Omega-3 fatty acids, particularly DHA, play structural roles in the brain and retina of the eyes. It is particularly important for pregnant women and breastfeeding mothers to get enough DHA. It can affect the future health and intelligence of the baby.

Additionally, getting enough omega-3 fatty acids can have powerful health benefits for adults as well. This is especially true of the longer-chain forms, EPA and DHA. Although evidence is mixed, studies have shown that omega-3 fatty acids can have protective effects against all sorts of diseases. This includes breast cancer, depression, ADHD, as well as various inflammatory diseases.

If you’re showing signs of omega-3 deficiency

At the end of the day, omega-3 fatty acids are important, and the modern diet is severely lacking in them. There is a long list of signs that you may not be getting enough omega-3. These can range from anxiety and lack of concentration to dry skin, fraying nails, and excessive thirst.

You can take food pills to boost and support your diet or if you have a special health reason for needing extra amounts. The best time to take omega-3 supplements is with or following a meal which is high in healthy fats such as avocados or nuts. This will help your body absorb the oil better.

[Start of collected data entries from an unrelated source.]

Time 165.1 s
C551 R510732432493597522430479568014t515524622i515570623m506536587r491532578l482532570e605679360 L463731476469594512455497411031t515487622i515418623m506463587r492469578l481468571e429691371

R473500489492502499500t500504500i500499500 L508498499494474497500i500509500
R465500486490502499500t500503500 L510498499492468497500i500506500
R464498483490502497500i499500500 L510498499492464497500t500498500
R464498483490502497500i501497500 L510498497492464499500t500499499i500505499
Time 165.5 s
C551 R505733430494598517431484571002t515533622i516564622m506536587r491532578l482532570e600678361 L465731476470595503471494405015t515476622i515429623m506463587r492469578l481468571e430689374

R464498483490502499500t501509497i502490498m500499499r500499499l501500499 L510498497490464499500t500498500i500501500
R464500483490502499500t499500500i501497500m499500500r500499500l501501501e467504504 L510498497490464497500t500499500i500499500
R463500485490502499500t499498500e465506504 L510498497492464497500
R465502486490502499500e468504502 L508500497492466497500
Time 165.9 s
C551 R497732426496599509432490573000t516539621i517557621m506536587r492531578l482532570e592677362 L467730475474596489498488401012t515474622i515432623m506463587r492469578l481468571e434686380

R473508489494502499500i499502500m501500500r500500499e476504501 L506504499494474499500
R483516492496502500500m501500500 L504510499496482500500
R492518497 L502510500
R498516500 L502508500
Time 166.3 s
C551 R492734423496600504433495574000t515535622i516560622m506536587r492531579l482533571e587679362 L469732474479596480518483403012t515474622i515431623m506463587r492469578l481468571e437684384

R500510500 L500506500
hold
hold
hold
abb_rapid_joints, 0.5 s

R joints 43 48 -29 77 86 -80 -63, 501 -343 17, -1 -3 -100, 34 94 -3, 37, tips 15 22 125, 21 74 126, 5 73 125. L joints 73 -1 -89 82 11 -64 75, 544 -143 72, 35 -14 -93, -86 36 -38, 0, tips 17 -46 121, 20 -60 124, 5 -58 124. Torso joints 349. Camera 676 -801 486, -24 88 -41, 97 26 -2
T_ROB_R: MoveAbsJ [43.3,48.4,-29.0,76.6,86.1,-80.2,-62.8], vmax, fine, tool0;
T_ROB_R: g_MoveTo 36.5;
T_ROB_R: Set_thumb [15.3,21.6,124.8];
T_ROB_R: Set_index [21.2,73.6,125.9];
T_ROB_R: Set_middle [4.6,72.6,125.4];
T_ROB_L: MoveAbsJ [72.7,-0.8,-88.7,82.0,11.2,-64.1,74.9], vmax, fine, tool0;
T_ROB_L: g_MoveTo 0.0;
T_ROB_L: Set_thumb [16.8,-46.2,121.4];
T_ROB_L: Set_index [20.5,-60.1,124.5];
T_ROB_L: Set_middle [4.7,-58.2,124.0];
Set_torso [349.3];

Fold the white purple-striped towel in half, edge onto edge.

The content of this blog is not intended to be a substitute for professional medical advice, diagnosis, or treatment. always seek the advice of your physician or other qualified health professional regarding any medical condition. while every care is taken to ensure the accuracy of the information presented in the blog and to describe best generally accepted current practices we cannot accept any liability for errors or omissions or for any consequences from application of the information given.